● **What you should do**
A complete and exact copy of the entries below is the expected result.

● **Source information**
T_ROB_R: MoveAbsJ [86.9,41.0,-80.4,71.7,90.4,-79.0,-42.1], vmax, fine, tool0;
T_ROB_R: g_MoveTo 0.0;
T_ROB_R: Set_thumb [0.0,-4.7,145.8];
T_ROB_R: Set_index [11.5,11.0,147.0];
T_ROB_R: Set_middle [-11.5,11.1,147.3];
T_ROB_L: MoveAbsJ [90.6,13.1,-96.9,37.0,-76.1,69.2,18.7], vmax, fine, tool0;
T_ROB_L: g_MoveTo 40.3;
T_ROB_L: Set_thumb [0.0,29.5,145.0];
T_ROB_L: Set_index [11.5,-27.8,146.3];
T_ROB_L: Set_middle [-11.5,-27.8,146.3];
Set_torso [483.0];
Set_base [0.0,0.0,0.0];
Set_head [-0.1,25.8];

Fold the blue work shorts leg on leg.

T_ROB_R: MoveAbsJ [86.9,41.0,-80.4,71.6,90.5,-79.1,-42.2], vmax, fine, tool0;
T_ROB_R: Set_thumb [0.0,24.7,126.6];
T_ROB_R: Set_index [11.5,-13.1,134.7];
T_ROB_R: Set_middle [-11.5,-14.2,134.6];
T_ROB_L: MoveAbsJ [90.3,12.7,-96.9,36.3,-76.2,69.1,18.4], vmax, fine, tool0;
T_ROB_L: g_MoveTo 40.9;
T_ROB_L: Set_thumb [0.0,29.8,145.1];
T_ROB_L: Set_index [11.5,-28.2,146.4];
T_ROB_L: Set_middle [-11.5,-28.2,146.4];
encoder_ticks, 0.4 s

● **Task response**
T_ROB_R: MoveAbsJ [86.9,41.0,-80.4,71.7,90.4,-79.0,-42.1], vmax, fine, tool0;
T_ROB_R: g_MoveTo 0.0;
T_ROB_R: Set_thumb [0.0,-4.7,145.8];
T_ROB_R: Set_index [11.5,11.0,147.0];
T_ROB_R: Set_middle [-11.5,11.1,147.3];
T_ROB_L: MoveAbsJ [90.6,13.1,-96.9,37.0,-76.1,69.2,18.7], vmax, fine, tool0;
T_ROB_L: g_MoveTo 40.3;
T_ROB_L: Set_thumb [0.0,29.5,145.0];
T_ROB_L: Set_index [11.5,-27.8,146.3];
T_ROB_L: Set_middle [-11.5,-27.8,146.3];
Set_torso [483.0];
Set_base [0.0,0.0,0.0];
Set_head [-0.1,25.8];

Fold the blue work shorts leg on leg.

T_ROB_R: MoveAbsJ [86.9,41.0,-80.4,71.6,90.5,-79.1,-42.2], vmax, fine, tool0;
T_ROB_R: Set_thumb [0.0,24.7,126.6];
T_ROB_R: Set_index [11.5,-13.1,134.7];
T_ROB_R: Set_middle [-11.5,-14.2,134.6];
T_ROB_L: MoveAbsJ [90.3,12.7,-96.9,36.3,-76.2,69.1,18.4], vmax, fine, tool0;
T_ROB_L: g_MoveTo 40.9;
T_ROB_L: Set_thumb [0.0,29.8,145.1];
T_ROB_L: Set_index [11.5,-28.2,146.4];
T_ROB_L: Set_middle [-11.5,-28.2,146.4];
encoder_ticks, 0.4 s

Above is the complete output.